Handicap Vans - What Are They, and What Should I Look For?

| Monday, December 19, 2011
By Harvey Venkus

Handicapped vans tend to be produced in the same manner as the passenger or cargo van but have been specifically outfitted to allow the lift or wheelchair ramp to very easily be placed into the vehicle, combined with extra space in the vehicle for additional space used up from the wheelchair. You possibly can have a mini van converted to a wheelchair or handicap accessible van, however this can sometimes be pricy and just particular models and makes of vehicles may be converted. In some cases, a standard van can be built with a lightweight handicap ramp, which is the cheaper substitute for having a lift installed. In the event you only briefly need to have a wheelchair accessible van, some spots have them available to rent so you don't really need to spend money renovating your van or even buying a completely new or second hand van.

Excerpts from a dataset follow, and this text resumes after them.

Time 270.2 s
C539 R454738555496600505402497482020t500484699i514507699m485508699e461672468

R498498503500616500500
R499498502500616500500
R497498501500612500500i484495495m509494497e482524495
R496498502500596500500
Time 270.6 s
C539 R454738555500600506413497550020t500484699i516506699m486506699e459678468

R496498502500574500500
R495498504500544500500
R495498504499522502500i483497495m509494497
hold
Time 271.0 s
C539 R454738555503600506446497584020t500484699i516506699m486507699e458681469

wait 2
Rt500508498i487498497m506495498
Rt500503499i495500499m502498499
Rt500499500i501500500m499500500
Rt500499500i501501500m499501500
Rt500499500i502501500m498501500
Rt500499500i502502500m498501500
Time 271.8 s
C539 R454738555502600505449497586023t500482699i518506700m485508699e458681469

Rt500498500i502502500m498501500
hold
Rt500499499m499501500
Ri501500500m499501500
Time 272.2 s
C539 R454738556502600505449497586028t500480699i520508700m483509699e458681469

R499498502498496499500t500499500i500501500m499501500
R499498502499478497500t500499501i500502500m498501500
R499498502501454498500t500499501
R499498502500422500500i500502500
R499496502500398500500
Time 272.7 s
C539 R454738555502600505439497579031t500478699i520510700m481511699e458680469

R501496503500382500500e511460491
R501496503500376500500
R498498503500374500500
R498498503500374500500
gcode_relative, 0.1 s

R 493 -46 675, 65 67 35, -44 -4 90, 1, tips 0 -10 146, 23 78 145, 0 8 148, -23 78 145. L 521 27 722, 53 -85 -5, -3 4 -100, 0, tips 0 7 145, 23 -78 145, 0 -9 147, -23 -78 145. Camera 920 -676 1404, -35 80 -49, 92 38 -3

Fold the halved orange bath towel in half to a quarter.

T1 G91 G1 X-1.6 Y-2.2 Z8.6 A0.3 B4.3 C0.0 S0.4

There are a lot of choices for acquiring a new or used handicapped accessible van. You can purchase a new conversion van which is already been customized. Many are going to have a basic conversion package including a wheelchair lift or perhaps a ramp, safety harnesses in addition to wheelchair tie-downs. In the instance that you discover a bargain yet it does not have all of the features that you would like you'll be able to contact a conversion company to have it customized. You can also uncover some great deals for second-hand handicapped vans and once more, in the event they don't have all the features that's required, you may have all of them put in. Before buying a handicapped accessible van, here are a few issues you should evaluate:

Safety Features

Not surprisingly safety needs to be your primary interest. Especially when selecting a pre-owned handicap van. Typically there should be four tie downs to help secure the wheelchair as soon as it's inside the van and you'll want to be sure they're correctly bolted to the floor. The lift also needs to have tie-downs and/or a safety railing.

Side Entry

Side wheelchair access makes it easier for the driver to get in the van and move into the driver's seat. It additionally allows for much easier access for those who do a lot of parallel parking. Having said that, you could have issues in parking lots whenever people park too near to the side door.

Rear Entry

Rear entry wheelchair accessibility normally costs less to get put in and it is easier for vans designed to haul disabled passengers. A lot of minivans may be transformed to permit a pair of wheelchairs side-by-side and having access in the back makes it easier to maneuver.

Transfer Seat

It's generally not a good idea that a driver remain in their mobility device while behind the wheel of the van. It just isn't stable enough, whatever the safety features you will likely have hooked up, and additionally accessibility to the controls is awkward. Search to buy a van with a transfer chair. These kinds of seats rotate and quite a few even move back from the wheel. After you're sitting down they may be adjusted into the correct operating position.

Hand Controls

A variety of special hand equipment are designed for handicapped van motorists and they're really not very expensive at all. They can be installed in a few minutes and it normally takes a few minutes to learn the way they are put to use.